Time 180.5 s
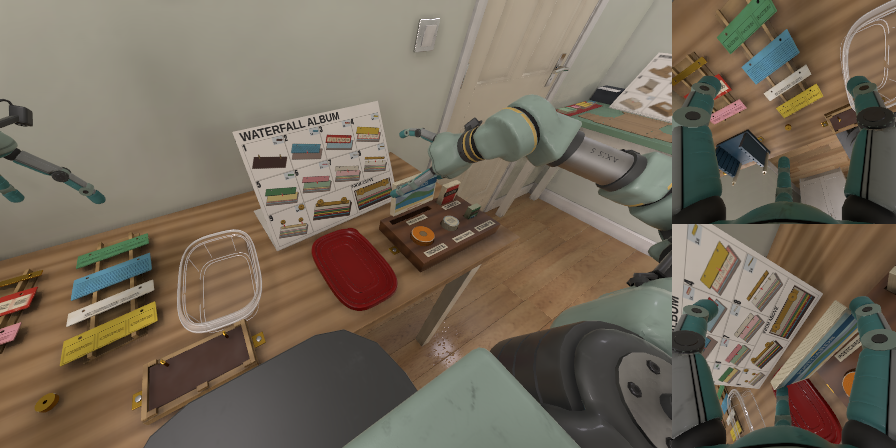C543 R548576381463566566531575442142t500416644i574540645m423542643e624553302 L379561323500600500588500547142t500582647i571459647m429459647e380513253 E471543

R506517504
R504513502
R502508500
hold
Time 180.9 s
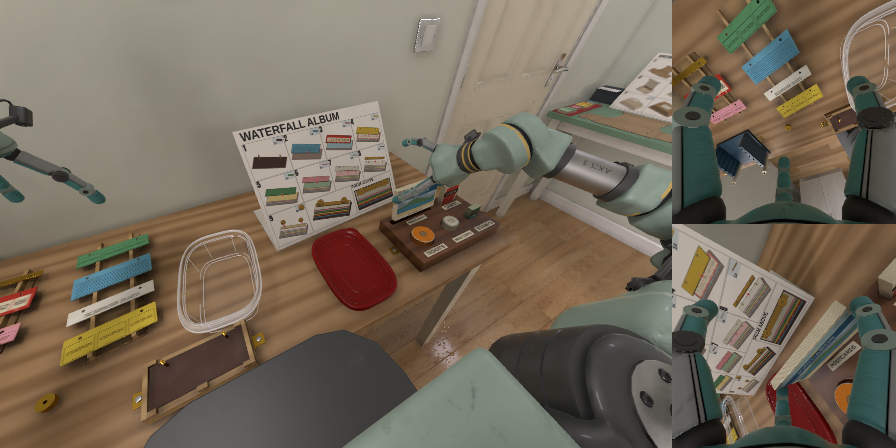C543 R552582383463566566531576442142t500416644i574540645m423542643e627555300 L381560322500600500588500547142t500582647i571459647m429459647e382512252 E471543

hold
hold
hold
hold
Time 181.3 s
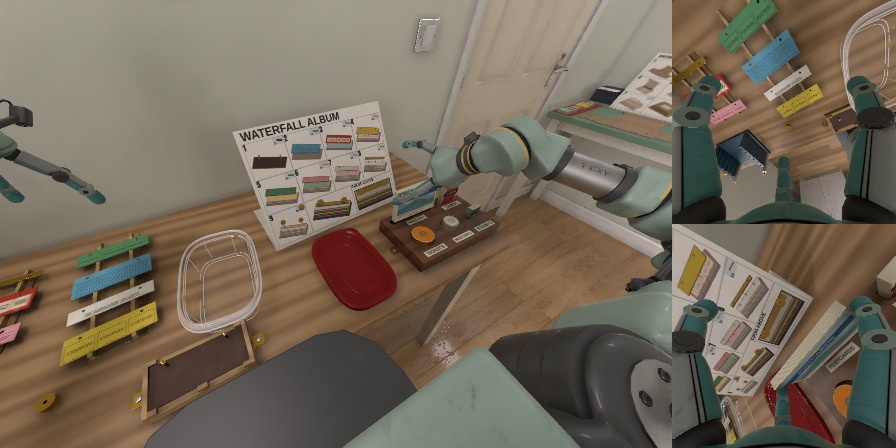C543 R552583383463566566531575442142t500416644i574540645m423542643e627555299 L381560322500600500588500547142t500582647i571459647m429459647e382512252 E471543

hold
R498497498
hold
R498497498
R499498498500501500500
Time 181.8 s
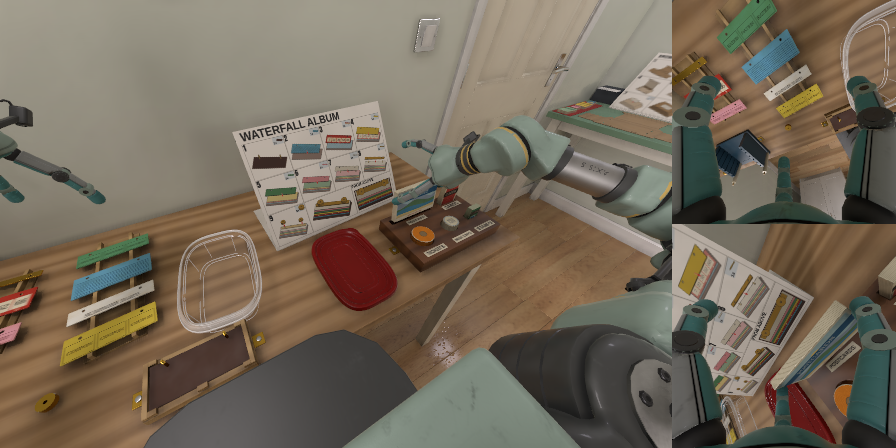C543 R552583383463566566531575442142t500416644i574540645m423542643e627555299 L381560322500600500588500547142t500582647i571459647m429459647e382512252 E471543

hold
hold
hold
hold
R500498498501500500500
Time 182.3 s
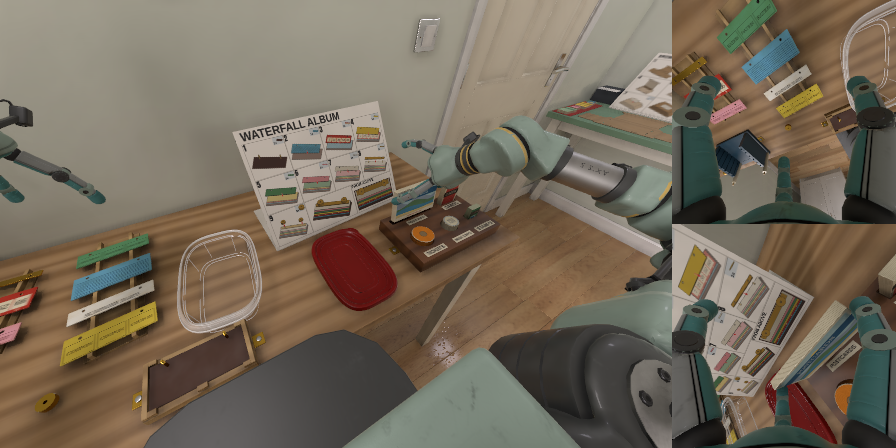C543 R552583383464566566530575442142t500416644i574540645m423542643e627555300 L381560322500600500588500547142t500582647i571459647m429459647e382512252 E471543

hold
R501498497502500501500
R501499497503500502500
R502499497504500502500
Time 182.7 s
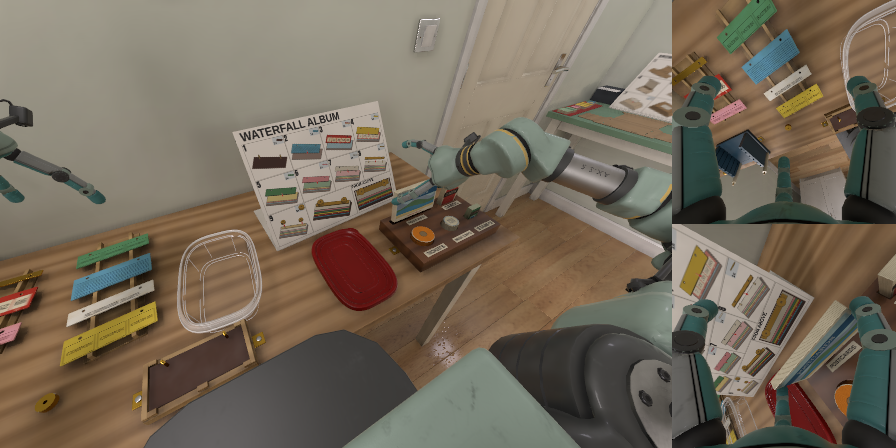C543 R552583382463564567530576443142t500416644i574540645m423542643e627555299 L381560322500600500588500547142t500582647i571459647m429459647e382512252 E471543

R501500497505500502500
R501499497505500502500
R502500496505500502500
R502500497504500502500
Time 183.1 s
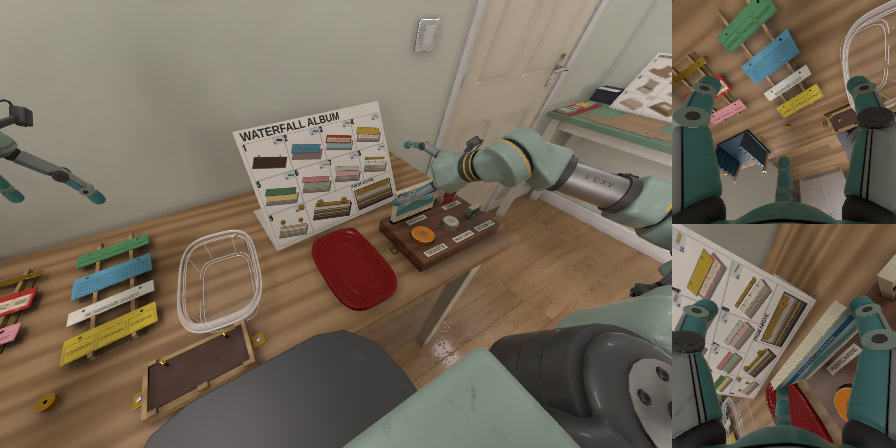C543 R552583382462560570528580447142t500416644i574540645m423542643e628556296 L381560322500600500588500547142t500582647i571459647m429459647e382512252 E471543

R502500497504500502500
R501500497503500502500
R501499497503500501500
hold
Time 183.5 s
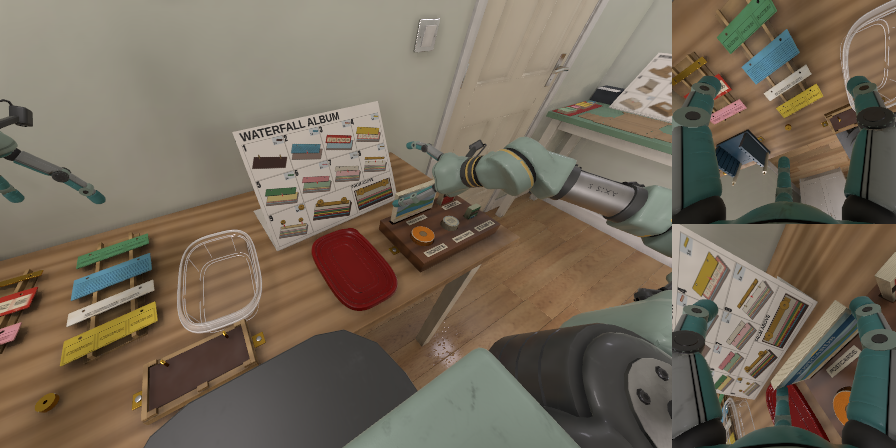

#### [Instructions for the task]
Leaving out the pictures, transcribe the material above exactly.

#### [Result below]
Time 180.5 s
C543 R548576381463566566531575442142t500416644i574540645m423542643e624553302 L379561323500600500588500547142t500582647i571459647m429459647e380513253 E471543

R506517504
R504513502
R502508500
hold
Time 180.9 s
C543 R552582383463566566531576442142t500416644i574540645m423542643e627555300 L381560322500600500588500547142t500582647i571459647m429459647e382512252 E471543

hold
hold
hold
hold
Time 181.3 s
C543 R552583383463566566531575442142t500416644i574540645m423542643e627555299 L381560322500600500588500547142t500582647i571459647m429459647e382512252 E471543

hold
R498497498
hold
R498497498
R499498498500501500500
Time 181.8 s
C543 R552583383463566566531575442142t500416644i574540645m423542643e627555299 L381560322500600500588500547142t500582647i571459647m429459647e382512252 E471543

hold
hold
hold
hold
R500498498501500500500
Time 182.3 s
C543 R552583383464566566530575442142t500416644i574540645m423542643e627555300 L381560322500600500588500547142t500582647i571459647m429459647e382512252 E471543

hold
R501498497502500501500
R501499497503500502500
R502499497504500502500
Time 182.7 s
C543 R552583382463564567530576443142t500416644i574540645m423542643e627555299 L381560322500600500588500547142t500582647i571459647m429459647e382512252 E471543

R501500497505500502500
R501499497505500502500
R502500496505500502500
R502500497504500502500
Time 183.1 s
C543 R552583382462560570528580447142t500416644i574540645m423542643e628556296 L381560322500600500588500547142t500582647i571459647m429459647e382512252 E471543

R502500497504500502500
R501500497503500502500
R501499497503500501500
hold
Time 183.5 s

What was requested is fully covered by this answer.